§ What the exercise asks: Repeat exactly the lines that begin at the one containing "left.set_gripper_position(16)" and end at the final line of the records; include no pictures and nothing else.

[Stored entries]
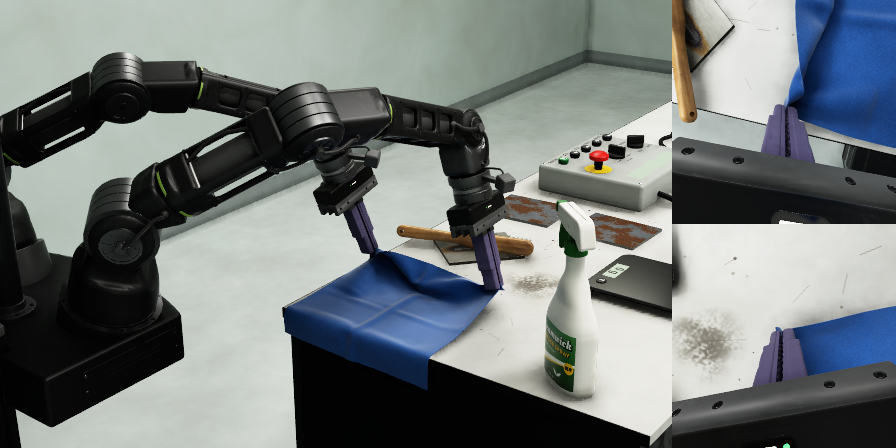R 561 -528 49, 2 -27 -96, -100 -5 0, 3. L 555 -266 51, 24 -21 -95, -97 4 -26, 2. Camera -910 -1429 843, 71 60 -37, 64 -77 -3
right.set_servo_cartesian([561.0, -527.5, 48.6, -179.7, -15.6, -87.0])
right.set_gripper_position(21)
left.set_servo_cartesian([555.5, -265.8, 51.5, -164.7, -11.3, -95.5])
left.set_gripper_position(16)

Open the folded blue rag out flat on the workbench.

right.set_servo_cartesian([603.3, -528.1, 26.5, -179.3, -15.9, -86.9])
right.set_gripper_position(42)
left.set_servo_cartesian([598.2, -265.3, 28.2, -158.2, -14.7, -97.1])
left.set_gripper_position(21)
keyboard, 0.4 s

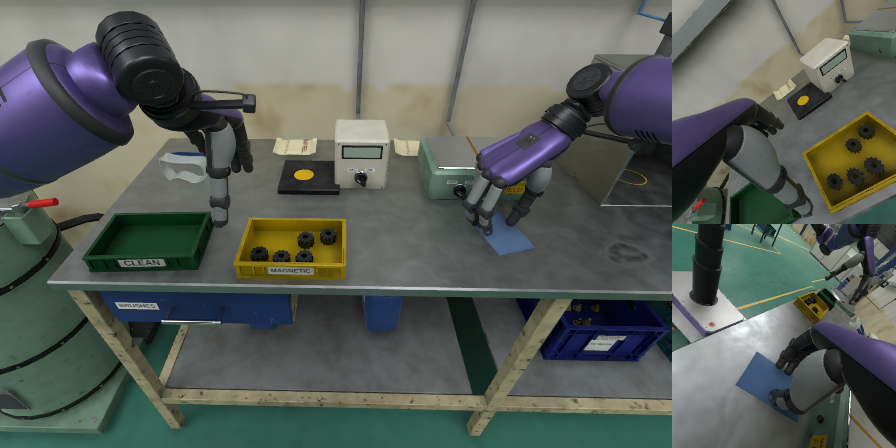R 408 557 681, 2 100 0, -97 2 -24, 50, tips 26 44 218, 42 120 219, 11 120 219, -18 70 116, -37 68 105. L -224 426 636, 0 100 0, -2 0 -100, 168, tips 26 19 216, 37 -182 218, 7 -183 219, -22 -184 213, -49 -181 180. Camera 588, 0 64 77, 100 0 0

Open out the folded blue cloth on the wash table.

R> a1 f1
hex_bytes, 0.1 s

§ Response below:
left.set_gripper_position(16)

Open the folded blue rag out flat on the workbench.

right.set_servo_cartesian([603.3, -528.1, 26.5, -179.3, -15.9, -86.9])
right.set_gripper_position(42)
left.set_servo_cartesian([598.2, -265.3, 28.2, -158.2, -14.7, -97.1])
left.set_gripper_position(21)
keyboard, 0.4 s

R 408 557 681, 2 100 0, -97 2 -24, 50, tips 26 44 218, 42 120 219, 11 120 219, -18 70 116, -37 68 105. L -224 426 636, 0 100 0, -2 0 -100, 168, tips 26 19 216, 37 -182 218, 7 -183 219, -22 -184 213, -49 -181 180. Camera 588, 0 64 77, 100 0 0

Open out the folded blue cloth on the wash table.

R> a1 f1
hex_bytes, 0.1 s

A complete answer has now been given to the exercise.